Troubleshooting
This page covers the most common issues you'll encounter when working with LiveDoc xUnit tests, along with their causes and fixes.
Test Not Discovered
Symptom: Your test method doesn't appear in Test Explorer or isn't
run by dotnet test.
Cause: The method is missing a LiveDoc test attribute. LiveDoc
attributes ([Scenario], [ScenarioOutline], [Rule], [RuleOutline])
inherit from xUnit's [Fact] and [Theory] — without them, xUnit
doesn't know the method is a test.
Fix: Add the appropriate attribute:
// ❌ Missing attribute — xUnit ignores this method
public void Customer_gets_discount()
{
Given("...", () => { });
}
// ✅ Attribute present — xUnit discovers this test
[Scenario]
public void Customer_gets_discount()
{
Given("...", () => { });
}
| Pattern | Single test attribute | Data-driven attribute |
|---|---|---|
| BDD | [Scenario] | [ScenarioOutline] |
| Specification | [Rule] | [RuleOutline] |
Output Not Formatted
Symptom: Tests run and pass, but the output in Test Explorer shows plain text instead of Gherkin-formatted results (no indented Given/When/Then steps).
Cause: The test class doesn't inherit from the correct LiveDoc base
class.

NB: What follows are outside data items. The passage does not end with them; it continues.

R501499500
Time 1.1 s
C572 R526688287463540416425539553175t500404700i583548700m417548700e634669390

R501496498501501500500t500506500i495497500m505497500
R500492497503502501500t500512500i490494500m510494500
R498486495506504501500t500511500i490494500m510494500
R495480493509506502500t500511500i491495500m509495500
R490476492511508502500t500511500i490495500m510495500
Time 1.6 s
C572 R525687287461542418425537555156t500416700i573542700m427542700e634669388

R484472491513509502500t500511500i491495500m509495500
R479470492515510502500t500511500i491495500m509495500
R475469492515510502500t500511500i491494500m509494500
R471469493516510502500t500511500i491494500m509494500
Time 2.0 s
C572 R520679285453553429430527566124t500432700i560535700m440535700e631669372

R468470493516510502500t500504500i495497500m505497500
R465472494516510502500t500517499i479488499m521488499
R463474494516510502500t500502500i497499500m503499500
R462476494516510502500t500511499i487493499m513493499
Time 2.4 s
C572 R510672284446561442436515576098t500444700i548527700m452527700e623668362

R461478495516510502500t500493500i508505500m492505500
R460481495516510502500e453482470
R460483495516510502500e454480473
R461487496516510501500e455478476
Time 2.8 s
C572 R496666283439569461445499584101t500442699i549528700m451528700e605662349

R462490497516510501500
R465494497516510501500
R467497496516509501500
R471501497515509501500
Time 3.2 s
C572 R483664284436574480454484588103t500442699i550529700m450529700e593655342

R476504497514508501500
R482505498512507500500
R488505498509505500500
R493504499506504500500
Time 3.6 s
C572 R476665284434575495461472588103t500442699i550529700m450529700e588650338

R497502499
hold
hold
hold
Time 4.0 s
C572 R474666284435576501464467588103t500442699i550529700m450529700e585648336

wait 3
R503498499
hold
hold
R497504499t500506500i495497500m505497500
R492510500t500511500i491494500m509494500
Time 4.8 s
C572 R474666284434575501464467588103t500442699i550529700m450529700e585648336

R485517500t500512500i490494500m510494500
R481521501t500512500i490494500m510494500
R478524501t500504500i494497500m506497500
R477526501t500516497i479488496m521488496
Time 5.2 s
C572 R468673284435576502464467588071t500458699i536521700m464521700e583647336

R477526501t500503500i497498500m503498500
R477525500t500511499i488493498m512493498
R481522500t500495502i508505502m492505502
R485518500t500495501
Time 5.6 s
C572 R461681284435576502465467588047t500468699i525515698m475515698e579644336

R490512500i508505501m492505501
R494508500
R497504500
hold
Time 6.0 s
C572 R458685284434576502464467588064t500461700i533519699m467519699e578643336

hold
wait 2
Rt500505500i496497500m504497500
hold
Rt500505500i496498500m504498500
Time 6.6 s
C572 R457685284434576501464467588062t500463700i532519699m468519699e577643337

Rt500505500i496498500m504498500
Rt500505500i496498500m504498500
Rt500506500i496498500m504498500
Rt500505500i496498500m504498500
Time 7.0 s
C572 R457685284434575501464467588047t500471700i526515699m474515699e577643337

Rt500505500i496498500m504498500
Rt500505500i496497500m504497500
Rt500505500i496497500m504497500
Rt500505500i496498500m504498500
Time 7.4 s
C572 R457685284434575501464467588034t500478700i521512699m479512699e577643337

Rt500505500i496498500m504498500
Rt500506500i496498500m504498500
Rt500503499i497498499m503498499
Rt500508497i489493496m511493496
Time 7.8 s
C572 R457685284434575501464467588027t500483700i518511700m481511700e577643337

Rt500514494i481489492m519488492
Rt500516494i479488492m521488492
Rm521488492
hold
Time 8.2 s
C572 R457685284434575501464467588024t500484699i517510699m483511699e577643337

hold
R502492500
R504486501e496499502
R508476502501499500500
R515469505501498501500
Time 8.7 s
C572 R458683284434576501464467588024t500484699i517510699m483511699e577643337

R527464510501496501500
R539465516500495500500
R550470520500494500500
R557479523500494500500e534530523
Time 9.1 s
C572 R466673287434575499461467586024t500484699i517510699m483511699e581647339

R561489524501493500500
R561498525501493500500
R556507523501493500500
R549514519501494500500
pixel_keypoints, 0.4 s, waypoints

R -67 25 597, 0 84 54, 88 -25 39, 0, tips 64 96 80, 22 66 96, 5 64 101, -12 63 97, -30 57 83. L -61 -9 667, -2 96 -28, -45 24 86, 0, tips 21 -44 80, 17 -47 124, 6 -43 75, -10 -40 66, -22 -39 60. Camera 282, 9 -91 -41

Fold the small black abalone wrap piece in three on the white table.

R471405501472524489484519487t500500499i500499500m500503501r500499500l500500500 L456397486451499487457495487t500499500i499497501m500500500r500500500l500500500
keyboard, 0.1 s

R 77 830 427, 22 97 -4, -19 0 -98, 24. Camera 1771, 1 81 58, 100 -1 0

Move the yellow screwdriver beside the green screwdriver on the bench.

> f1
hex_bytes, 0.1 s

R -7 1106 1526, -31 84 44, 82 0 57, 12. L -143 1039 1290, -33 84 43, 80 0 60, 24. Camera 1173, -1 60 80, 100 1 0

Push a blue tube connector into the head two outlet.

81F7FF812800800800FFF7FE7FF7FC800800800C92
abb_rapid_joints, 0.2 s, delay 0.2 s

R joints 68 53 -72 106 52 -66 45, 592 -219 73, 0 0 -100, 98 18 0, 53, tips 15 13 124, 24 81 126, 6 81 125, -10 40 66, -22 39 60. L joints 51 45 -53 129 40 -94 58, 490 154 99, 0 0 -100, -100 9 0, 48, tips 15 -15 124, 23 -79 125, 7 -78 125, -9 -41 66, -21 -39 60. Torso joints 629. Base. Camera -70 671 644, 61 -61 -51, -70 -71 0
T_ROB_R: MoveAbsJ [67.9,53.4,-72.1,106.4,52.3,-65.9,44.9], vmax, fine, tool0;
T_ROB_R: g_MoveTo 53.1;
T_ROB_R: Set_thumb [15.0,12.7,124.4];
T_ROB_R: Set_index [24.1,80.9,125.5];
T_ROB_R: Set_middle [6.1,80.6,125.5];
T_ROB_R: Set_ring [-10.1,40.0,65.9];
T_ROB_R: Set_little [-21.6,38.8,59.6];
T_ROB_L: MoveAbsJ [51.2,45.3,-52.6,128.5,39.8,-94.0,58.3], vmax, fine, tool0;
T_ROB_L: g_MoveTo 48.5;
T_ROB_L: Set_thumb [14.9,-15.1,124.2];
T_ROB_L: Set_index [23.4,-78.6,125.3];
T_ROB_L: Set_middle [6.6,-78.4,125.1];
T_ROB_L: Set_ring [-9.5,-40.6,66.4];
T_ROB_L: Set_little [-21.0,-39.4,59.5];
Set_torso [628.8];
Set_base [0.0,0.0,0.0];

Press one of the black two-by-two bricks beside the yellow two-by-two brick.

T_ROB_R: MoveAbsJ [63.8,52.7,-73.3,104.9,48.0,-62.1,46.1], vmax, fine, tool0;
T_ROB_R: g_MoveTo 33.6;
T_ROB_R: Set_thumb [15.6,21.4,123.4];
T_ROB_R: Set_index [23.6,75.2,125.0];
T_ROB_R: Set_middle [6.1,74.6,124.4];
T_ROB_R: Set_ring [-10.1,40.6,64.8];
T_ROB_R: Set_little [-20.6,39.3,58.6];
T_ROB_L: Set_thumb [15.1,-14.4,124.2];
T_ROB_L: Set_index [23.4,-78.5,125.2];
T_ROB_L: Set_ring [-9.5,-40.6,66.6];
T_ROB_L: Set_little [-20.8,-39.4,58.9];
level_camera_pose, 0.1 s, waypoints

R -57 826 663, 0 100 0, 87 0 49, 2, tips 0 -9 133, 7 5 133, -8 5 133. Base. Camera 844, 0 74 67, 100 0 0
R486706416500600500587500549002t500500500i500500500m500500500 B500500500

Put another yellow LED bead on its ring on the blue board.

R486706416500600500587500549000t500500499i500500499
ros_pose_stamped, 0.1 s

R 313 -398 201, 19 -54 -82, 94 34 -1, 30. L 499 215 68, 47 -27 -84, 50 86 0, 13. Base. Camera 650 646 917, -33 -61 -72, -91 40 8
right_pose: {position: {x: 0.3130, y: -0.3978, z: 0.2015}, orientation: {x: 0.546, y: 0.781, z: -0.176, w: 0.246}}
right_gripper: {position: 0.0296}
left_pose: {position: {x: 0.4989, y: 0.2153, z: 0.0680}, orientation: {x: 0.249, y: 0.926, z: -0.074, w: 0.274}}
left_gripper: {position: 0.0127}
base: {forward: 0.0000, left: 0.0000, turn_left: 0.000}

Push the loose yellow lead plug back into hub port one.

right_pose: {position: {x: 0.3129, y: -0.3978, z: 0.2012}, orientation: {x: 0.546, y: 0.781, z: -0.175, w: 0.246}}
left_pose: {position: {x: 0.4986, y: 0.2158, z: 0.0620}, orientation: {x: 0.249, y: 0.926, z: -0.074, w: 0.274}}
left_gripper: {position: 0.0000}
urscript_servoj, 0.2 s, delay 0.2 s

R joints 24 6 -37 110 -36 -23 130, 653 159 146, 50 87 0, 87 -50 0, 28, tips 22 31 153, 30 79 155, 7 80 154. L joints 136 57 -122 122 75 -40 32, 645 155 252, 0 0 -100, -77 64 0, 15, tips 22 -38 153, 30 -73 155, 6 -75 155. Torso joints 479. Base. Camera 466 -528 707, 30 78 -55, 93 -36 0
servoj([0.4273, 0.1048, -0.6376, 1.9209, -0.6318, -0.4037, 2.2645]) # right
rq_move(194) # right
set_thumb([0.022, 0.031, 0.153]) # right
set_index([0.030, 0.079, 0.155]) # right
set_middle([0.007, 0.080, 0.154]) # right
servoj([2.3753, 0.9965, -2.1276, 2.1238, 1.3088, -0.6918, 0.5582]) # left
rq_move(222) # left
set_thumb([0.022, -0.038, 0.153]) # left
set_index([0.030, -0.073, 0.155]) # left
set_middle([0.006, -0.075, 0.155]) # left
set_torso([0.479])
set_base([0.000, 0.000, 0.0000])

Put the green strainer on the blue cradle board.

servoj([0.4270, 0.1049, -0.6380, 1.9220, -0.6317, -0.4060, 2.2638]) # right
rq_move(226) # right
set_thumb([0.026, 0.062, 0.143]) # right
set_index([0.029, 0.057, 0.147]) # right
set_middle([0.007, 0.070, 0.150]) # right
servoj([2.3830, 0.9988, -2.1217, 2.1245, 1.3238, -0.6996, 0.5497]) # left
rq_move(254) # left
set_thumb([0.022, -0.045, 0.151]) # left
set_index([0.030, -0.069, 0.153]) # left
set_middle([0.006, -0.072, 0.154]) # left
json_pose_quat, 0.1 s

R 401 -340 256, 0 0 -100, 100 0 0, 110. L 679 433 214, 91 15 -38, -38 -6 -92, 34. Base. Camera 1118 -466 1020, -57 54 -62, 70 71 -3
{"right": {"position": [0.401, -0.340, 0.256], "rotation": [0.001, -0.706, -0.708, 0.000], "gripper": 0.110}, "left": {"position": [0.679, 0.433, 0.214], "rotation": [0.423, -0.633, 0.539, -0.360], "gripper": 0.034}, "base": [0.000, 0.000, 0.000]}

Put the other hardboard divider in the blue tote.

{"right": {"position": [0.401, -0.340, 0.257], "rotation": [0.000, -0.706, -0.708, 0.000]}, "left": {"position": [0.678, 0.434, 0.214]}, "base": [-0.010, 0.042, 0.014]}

The base class wires up the ITestOutputHelper to produce
formatted output.
Fix: Inherit from FeatureTest (for BDD) or SpecificationTest
(for MSpec), and pass ITestOutputHelper to the base constructor:
// ❌ No base class — steps execute but output is unformatted
[Feature("Shopping Cart")]
public class CartTests
{
public CartTests(ITestOutputHelper output) { }
}
// ✅ Correct base class — output is Gherkin-formatted
[Feature("Shopping Cart")]
public class CartTests : FeatureTest
{
public CartTests(ITestOutputHelper output) : base(output) { }
}
Wrong Base Class
Symptom: Compilation errors, missing step methods, or incorrect formatted output structure.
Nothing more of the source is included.